DBCC TRACEON (1204, -1) ;

To ensure that the trace flags are always set, it is possible to make them part of the SQL Server startup in the SQL Server Configuration Manager by following these steps:

  1.  Open the Properties dialog box of the instance of SQL Server.

  2.  Switch to the Startup Parameters tab of the Properties dialog box, as shown in Figure 13-3.

images

Figure 13-3. A SQL Server instance's Properties dialog box showing the Startup Parameters

  3.  Type ;T-1222 in the “Specify a startup parameter” text box, and click Add to add trace flag 1222.

  4.  Click the OK button to close all the dialog boxes.

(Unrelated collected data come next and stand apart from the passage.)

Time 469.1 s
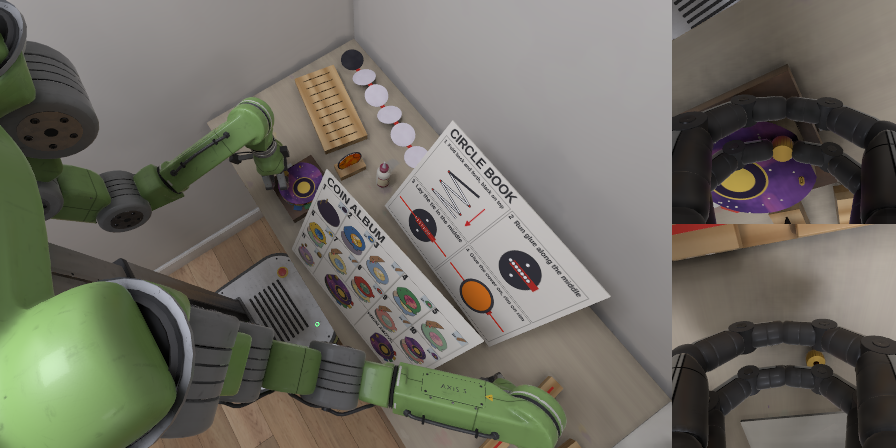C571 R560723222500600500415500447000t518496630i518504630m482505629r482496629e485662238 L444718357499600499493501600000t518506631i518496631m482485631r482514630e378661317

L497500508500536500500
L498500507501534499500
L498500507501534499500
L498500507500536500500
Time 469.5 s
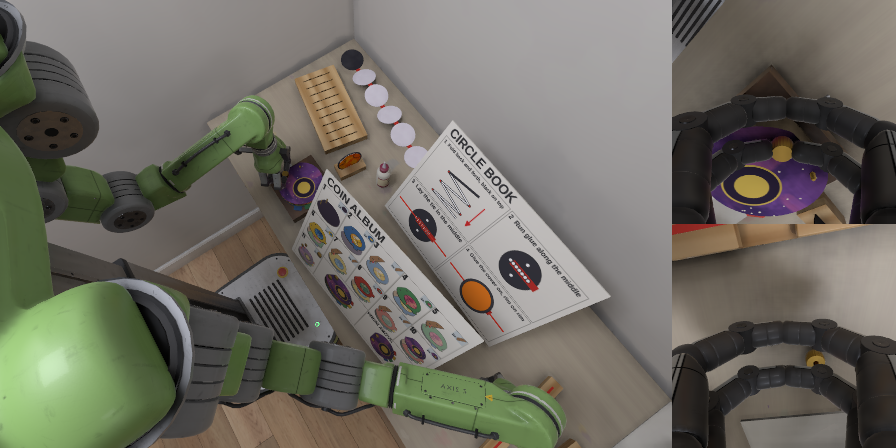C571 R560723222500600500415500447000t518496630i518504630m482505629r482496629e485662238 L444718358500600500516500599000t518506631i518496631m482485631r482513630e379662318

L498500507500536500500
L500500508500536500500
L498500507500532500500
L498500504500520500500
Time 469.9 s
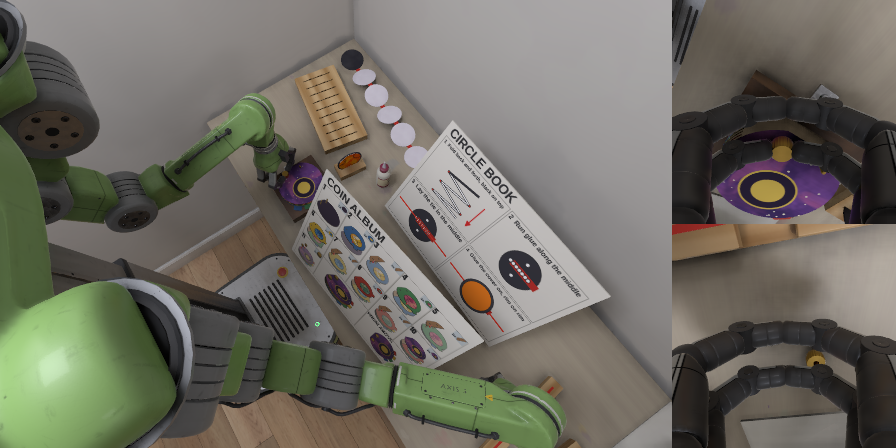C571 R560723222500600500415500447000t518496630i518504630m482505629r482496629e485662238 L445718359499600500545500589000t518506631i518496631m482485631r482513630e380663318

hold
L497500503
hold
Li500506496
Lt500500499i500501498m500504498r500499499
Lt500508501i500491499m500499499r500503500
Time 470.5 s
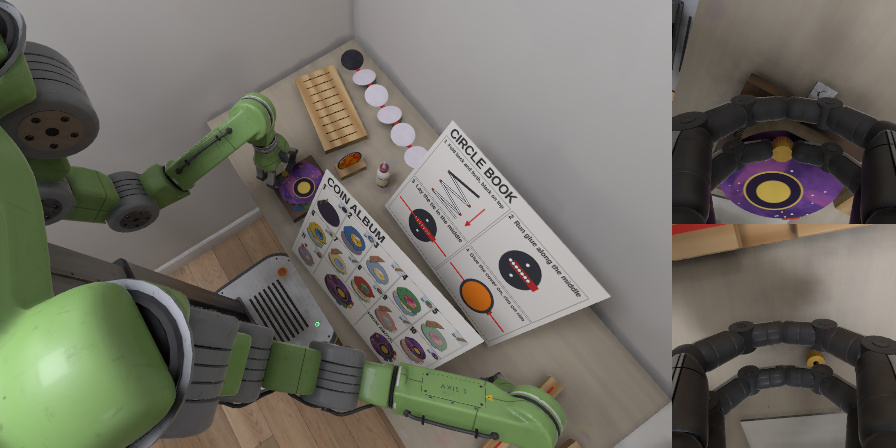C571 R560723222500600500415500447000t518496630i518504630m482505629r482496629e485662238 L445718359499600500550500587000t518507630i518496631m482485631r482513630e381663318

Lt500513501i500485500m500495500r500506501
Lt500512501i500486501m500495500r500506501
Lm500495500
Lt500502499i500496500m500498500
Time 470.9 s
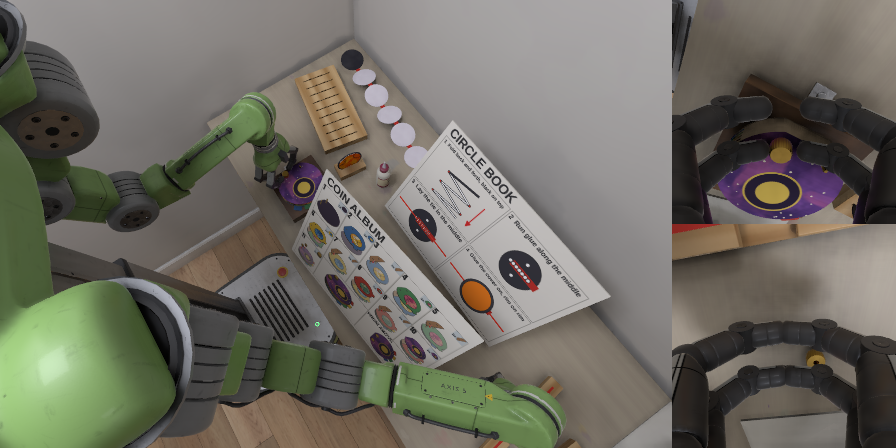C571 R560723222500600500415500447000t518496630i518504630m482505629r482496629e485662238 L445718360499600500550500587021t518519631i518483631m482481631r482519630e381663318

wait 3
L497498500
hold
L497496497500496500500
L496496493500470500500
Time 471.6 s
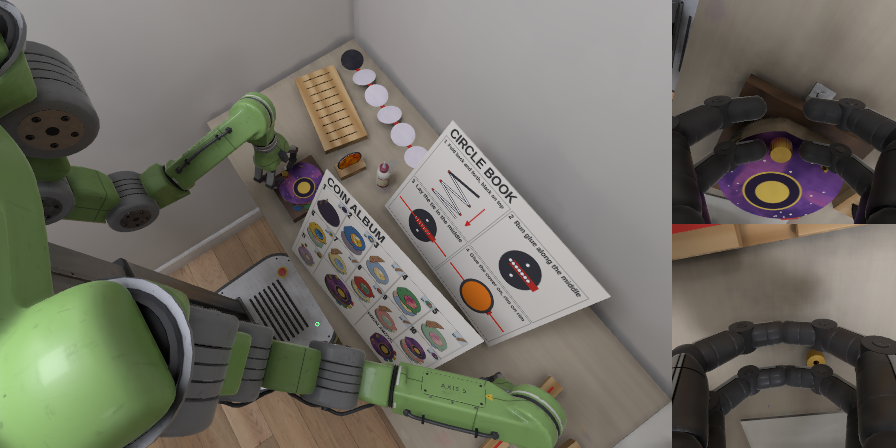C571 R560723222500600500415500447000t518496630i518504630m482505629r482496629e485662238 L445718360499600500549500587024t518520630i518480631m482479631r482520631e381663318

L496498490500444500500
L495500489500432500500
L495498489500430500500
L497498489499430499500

These trace flag settings will be in effect after you restart your SQL Server instance.

Analyzing the Deadlock

To analyze the cause of a deadlock, let's consider a straightforward little example. First, make sure you've turned on the deadlock trace flag 1222 and created an extended events session that uses the xml_deadlock_report event. In one connection, execute this script (--deadlock1 in the download):

BEGIN  TRAN

UPDATE Purchasing.PurchaseOrderHeader

SET   Freight = Freight * 0.9 -- 10% discount on shipping

WHERE  PurchaseOrderID = 1255 ;

In a second connection, execute this script (--deadlock2 in the download):

UPDATE Purchasing.PurchaseOrderDetail

SET   OrderQty = 4

WHERE  ProductID = 448

    AND PurchaseOrderID = 1255 ;

Each of these scripts opens a transaction and manipulates data, but neither commits or rolls back the transaction. Switch back to the first transaction and run this query:

BEGIN  TRANSACTION

UPDATE Purchasing.PurchaseOrderDetail

SET   OrderQty = 2

WHERE  ProductID = 448

    AND PurchaseOrderID = 1255 ;

Unfortunately, after possibly a few seconds, the first connection faces a deadlock:

Msg 1205, Level 13, State 51, Line 1

Transaction (Process ID 52) was deadlocked on lock resources with another process and has been chosen as the deadlock victim. Rerun the transaction.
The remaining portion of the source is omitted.